In a previous post I listed some options for audio data manipulation (conversion of format, sample rate, bitrate, trimming, etc), with SoX, MPlayer and FFmpeg. The obvious question is now: which one is best?

The obvious answer is: it depends. Several factors play a role in defining "the best": what audio formats do you want to convert from/to (e.g. FFmpeg and MPlayer support the typical patent/license encumbered audio and video formats like MP3 out of the box, while SoX is more conservative on this point), do you want more filtering options (SoX offers significantly more than the others), etc.

In this post we'll only look at the execution time as metric to determine "the best". Another metric could be "audio quality" but that was not important for my use case (I couldn't hear differences anyway).

Execution time experiment

I set up a small experiment to compare the three: - Input: normal MP3 file (290 seconds audio, 128 kpbs, 44kHz, stereo) - Desired output: fragment of certain length (at an offset of 60 seconds) in WAV format, mono, 22050 Hz sample frequency. - Which one is the fastest?

The three commands I used were:

# FFmpeg
ffmpeg -i $input_file -y \
    -ac 1 -ar 22050 -ss 60 -t $fragment_length output-ffmpeg.wav

# MPlayer
mplayer -ao pcm:fast:waveheader:file=output-mplayer.wav \
    -af resample=22050,pan=1:0.5:0.5 \
    -vo null -vc null \
    -ss 60 -endpos $fragment_length \
    $input_file

# SoX
sox $input_file -c 1 -r 22050 output-sox.wav trim 60 $fragment_length

I tried this with fragment lengths of 5, 10, 20, 30 and 60 seconds. I ran each command several times for each fragment length, timed the execution (the "user time" reported by the command line tool "time") and calculated the average execution time (the standard deviation was small enough to only consider the average execution time).
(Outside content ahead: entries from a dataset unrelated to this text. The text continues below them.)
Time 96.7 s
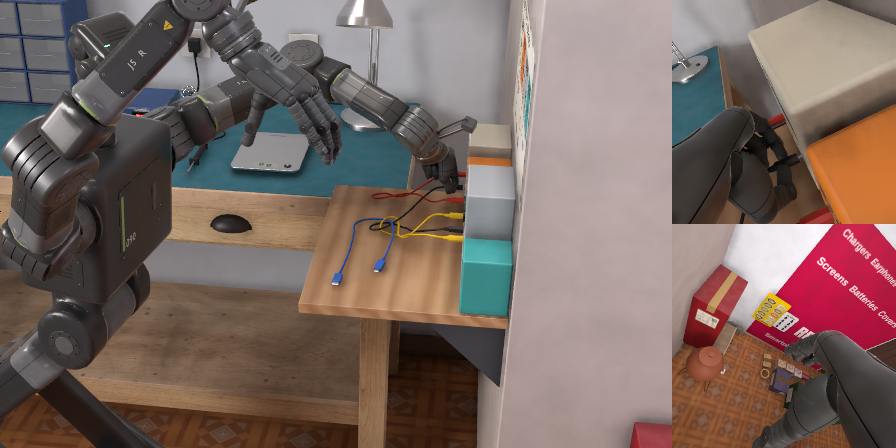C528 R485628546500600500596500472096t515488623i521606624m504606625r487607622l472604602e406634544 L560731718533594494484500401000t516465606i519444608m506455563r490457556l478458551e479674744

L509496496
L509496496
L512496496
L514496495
The result (lower is better)

None

MPlayer is clearly fastest option for this use case. For 30 second fragments, FFmpeg is 1.8 times slower and SoX is 2.4 times slower. For smaller fragments, the speed difference is even larger. Also note that the execution time with MPlayer is almost proportional to the desired fragment length. SoX and FFmpeg on the other hand suffer from a non neglectable "startup" time, which disfavors small fragment lengths. However, the proportional part of FFmpeg's "curve" is less inclined than MPlayer's and for larger fragment lengths FFmpeg becomes more interesting. The crossing point is at a fragment length of roughly 2 minutes.

Setup info

Used hardware: dual core Intel Xeon, 3 GHz. Used software: FFmpeg 0.5, SoX v14.2.0 and MPlayer 1.0rc2-4.3.3 (default packages on Ubuntu 9.04).

I also did the same experiment on other computers with different hardware and different software version, and the relative results were pretty much the same. However, one significant deviation happened on a setup with Ubuntu 8.04 (LTS, Hardy Heron): SoX v14.0.0 performed roughly 8 times slower than FFmpeg and even more than 25 slower than MPlayer for the short fragment lengths.